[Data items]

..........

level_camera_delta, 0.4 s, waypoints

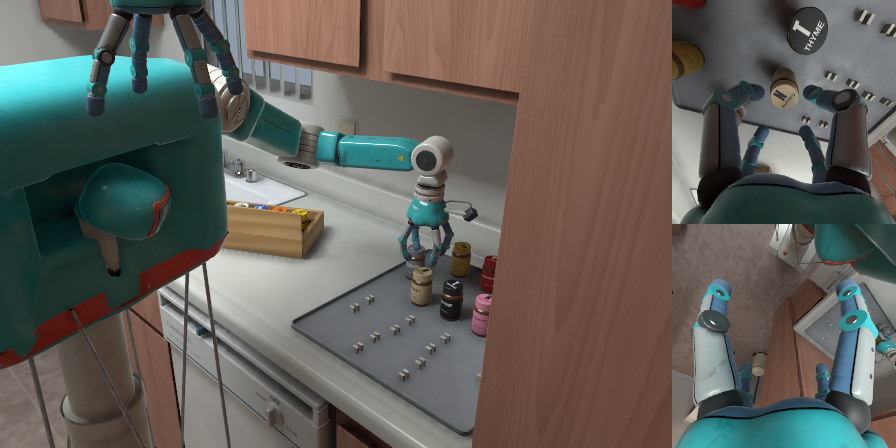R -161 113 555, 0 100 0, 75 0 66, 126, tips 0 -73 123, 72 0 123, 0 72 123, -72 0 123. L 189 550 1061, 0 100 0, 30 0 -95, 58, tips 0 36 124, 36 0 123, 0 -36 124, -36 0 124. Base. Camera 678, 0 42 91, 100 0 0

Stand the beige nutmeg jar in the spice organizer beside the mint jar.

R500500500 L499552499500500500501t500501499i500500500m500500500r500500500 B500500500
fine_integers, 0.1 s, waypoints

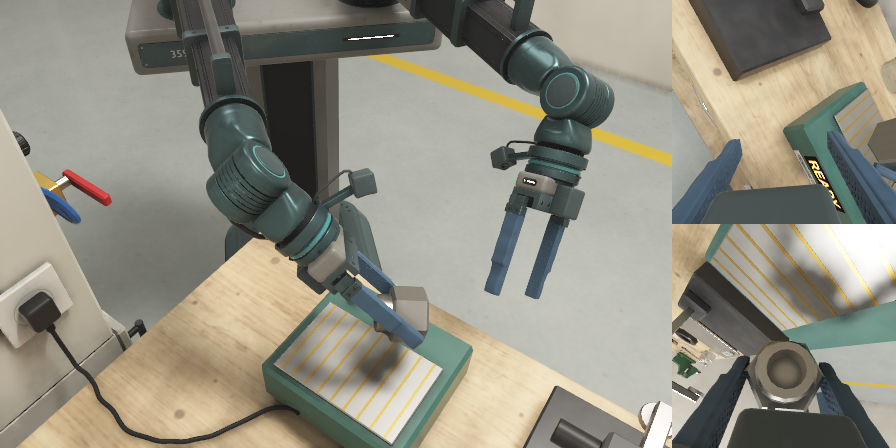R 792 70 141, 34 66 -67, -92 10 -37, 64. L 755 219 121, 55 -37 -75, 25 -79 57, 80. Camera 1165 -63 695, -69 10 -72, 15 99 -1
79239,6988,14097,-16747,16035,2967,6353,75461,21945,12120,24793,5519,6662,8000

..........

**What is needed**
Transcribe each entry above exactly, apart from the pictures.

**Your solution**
level_camera_delta, 0.4 s, waypoints

R -161 113 555, 0 100 0, 75 0 66, 126, tips 0 -73 123, 72 0 123, 0 72 123, -72 0 123. L 189 550 1061, 0 100 0, 30 0 -95, 58, tips 0 36 124, 36 0 123, 0 -36 124, -36 0 124. Base. Camera 678, 0 42 91, 100 0 0

Stand the beige nutmeg jar in the spice organizer beside the mint jar.

R500500500 L499552499500500500501t500501499i500500500m500500500r500500500 B500500500
fine_integers, 0.1 s, waypoints

R 792 70 141, 34 66 -67, -92 10 -37, 64. L 755 219 121, 55 -37 -75, 25 -79 57, 80. Camera 1165 -63 695, -69 10 -72, 15 99 -1
79239,6988,14097,-16747,16035,2967,6353,75461,21945,12120,24793,5519,6662,8000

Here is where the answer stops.